The prospect of such a large surplus was unthinkable a year ago as the state’s economy still reeling from widespread business shutdowns and job cuts during the early months of the coronavirus outbreak across the country.

Republican Gov. Eric Holcomb ordered many state agencies to cut spending by 15%and Johnston said some economic forecasts didn’t project state tax revenues fully bouncing back until 2024.

Most of the spending cuts were rolled back and a state revenue forecast in April projected annual tax collections through June going up about 6%. But those collections went up by about one-third during May and June to give the state about $1.1 billion more than expected for just those two months.

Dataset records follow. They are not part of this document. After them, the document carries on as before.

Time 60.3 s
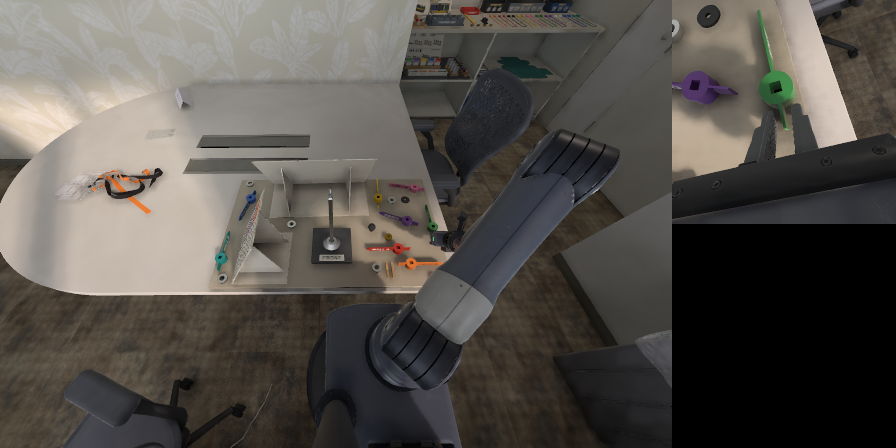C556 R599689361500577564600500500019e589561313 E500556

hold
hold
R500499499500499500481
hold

Johnston said he anticipated that growth more like the 4% expected the next two years, although he didn’t guess when the pace would ratchet down.

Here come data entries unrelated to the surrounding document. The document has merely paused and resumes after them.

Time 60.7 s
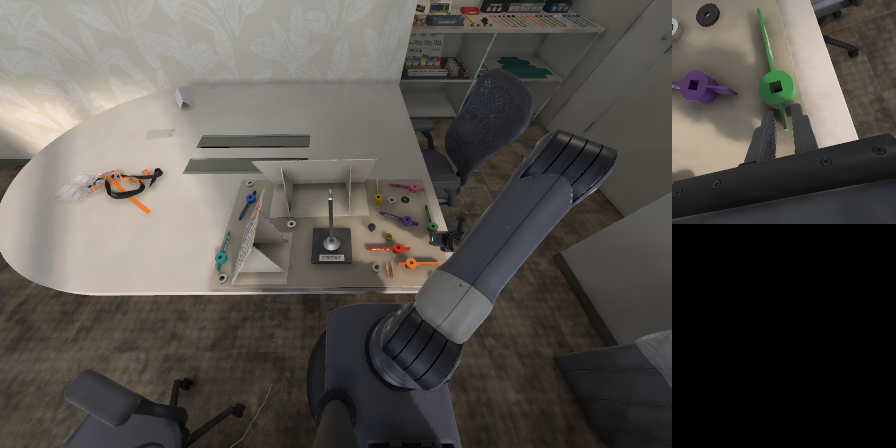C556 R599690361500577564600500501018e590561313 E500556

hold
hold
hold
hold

“Eventually we will fall back into this sort of range that we do normally experience,” Johnston said. “So, the same uncertainty we had with how long we thought the adverse situation was going to occur.”

Holcomb and the Republicans who dominate the Legislature didn’t plan on hitting the level of nearly $3.4 billion in reserves to trigger the refund. The new state budget approved in April took steps such as directing $600 million in the unexpected revenue toward a teacher pension fund and $110 million toward early payoffs of construction project loans.

Along with the $545 million to the refund, an equal amount will be deposited in a teacher pension fund. That will still leave projected reserves of nearly $3.2 billion a year from now.

Republican House Speaker Todd Huston said the tax collections were a sign of a strong state economy.

“As I’ve said before, we’re going to jump at the chance to explore sustainable tax cuts and reforms next session,” Huston said in a statement. “It’s critical for us to build on this record-breaking momentum and continue to do what’s right by taxpayers.”

Democrats credited pandemic relief spending supported by President Joe Biden and the Democratic-controlled Congress for the state’s improved finances.

Rep. Greg Porter of Indianapolis, the top Democrat on the House Ways and Means Committee, said that even after the refund “Indiana will still be left with an embarrassment of riches that could be better used to help our state’s human infrastructure.”